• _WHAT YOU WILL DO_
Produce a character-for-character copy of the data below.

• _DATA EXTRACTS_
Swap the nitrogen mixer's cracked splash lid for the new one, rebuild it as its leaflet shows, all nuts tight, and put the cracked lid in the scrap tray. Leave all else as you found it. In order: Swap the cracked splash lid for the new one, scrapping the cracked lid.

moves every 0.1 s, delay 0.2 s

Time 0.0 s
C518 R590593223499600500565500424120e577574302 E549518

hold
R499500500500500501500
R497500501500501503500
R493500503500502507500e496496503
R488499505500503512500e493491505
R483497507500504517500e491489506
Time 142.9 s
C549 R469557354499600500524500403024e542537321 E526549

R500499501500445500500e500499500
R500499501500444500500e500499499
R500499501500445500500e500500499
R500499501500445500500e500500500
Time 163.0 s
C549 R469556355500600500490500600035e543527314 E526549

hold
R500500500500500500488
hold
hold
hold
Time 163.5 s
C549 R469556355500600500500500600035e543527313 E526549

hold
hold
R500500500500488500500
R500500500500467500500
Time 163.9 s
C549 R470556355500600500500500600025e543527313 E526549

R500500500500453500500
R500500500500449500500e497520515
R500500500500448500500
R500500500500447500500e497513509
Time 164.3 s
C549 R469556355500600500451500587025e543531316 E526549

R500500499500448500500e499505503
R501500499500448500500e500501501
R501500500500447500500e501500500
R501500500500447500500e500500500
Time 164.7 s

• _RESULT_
Swap the nitrogen mixer's cracked splash lid for the new one, rebuild it as its leaflet shows, all nuts tight, and put the cracked lid in the scrap tray. Leave all else as you found it. In order: Swap the cracked splash lid for the new one, scrapping the cracked lid.

moves every 0.1 s, delay 0.2 s

Time 0.0 s
C518 R590593223499600500565500424120e577574302 E549518

hold
R499500500500500501500
R497500501500501503500
R493500503500502507500e496496503
R488499505500503512500e493491505
R483497507500504517500e491489506
Time 142.9 s
C549 R469557354499600500524500403024e542537321 E526549

R500499501500445500500e500499500
R500499501500444500500e500499499
R500499501500445500500e500500499
R500499501500445500500e500500500
Time 163.0 s
C549 R469556355500600500490500600035e543527314 E526549

hold
R500500500500500500488
hold
hold
hold
Time 163.5 s
C549 R469556355500600500500500600035e543527313 E526549

hold
hold
R500500500500488500500
R500500500500467500500
Time 163.9 s
C549 R470556355500600500500500600025e543527313 E526549

R500500500500453500500
R500500500500449500500e497520515
R500500500500448500500
R500500500500447500500e497513509
Time 164.3 s
C549 R469556355500600500451500587025e543531316 E526549

R500500499500448500500e499505503
R501500499500448500500e500501501
R501500500500447500500e501500500
R501500500500447500500e500500500
Time 164.7 s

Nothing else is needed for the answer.